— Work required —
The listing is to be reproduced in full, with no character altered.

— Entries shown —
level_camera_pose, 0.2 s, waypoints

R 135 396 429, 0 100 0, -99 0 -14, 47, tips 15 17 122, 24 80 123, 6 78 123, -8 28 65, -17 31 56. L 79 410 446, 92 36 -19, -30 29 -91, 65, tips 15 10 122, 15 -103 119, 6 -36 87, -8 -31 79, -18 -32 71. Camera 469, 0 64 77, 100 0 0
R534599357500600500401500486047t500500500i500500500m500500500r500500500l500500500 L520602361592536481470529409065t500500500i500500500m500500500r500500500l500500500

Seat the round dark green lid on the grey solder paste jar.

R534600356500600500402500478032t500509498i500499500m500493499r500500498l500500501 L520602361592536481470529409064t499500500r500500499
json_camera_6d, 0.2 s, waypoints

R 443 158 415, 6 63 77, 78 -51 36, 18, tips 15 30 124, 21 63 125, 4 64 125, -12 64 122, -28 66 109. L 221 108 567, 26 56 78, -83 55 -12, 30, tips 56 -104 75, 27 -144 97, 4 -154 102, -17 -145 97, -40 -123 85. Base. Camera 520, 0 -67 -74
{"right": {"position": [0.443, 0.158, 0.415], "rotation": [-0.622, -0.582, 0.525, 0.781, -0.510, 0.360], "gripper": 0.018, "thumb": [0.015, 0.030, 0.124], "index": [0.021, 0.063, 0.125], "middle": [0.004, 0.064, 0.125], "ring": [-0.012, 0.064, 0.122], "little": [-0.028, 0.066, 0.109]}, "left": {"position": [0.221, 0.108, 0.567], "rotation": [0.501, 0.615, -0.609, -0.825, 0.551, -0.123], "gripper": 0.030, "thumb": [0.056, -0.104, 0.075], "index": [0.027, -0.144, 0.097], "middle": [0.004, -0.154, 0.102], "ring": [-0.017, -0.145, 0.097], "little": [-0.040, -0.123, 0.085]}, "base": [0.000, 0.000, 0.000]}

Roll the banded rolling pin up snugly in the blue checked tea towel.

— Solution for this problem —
level_camera_pose, 0.2 s, waypoints

R 135 396 429, 0 100 0, -99 0 -14, 47, tips 15 17 122, 24 80 123, 6 78 123, -8 28 65, -17 31 56. L 79 410 446, 92 36 -19, -30 29 -91, 65, tips 15 10 122, 15 -103 119, 6 -36 87, -8 -31 79, -18 -32 71. Camera 469, 0 64 77, 100 0 0
R534599357500600500401500486047t500500500i500500500m500500500r500500500l500500500 L520602361592536481470529409065t500500500i500500500m500500500r500500500l500500500

Seat the round dark green lid on the grey solder paste jar.

R534600356500600500402500478032t500509498i500499500m500493499r500500498l500500501 L520602361592536481470529409064t499500500r500500499
json_camera_6d, 0.2 s, waypoints

R 443 158 415, 6 63 77, 78 -51 36, 18, tips 15 30 124, 21 63 125, 4 64 125, -12 64 122, -28 66 109. L 221 108 567, 26 56 78, -83 55 -12, 30, tips 56 -104 75, 27 -144 97, 4 -154 102, -17 -145 97, -40 -123 85. Base. Camera 520, 0 -67 -74
{"right": {"position": [0.443, 0.158, 0.415], "rotation": [-0.622, -0.582, 0.525, 0.781, -0.510, 0.360], "gripper": 0.018, "thumb": [0.015, 0.030, 0.124], "index": [0.021, 0.063, 0.125], "middle": [0.004, 0.064, 0.125], "ring": [-0.012, 0.064, 0.122], "little": [-0.028, 0.066, 0.109]}, "left": {"position": [0.221, 0.108, 0.567], "rotation": [0.501, 0.615, -0.609, -0.825, 0.551, -0.123], "gripper": 0.030, "thumb": [0.056, -0.104, 0.075], "index": [0.027, -0.144, 0.097], "middle": [0.004, -0.154, 0.102], "ring": [-0.017, -0.145, 0.097], "little": [-0.040, -0.123, 0.085]}, "base": [0.000, 0.000, 0.000]}

Roll the banded rolling pin up snugly in the blue checked tea towel.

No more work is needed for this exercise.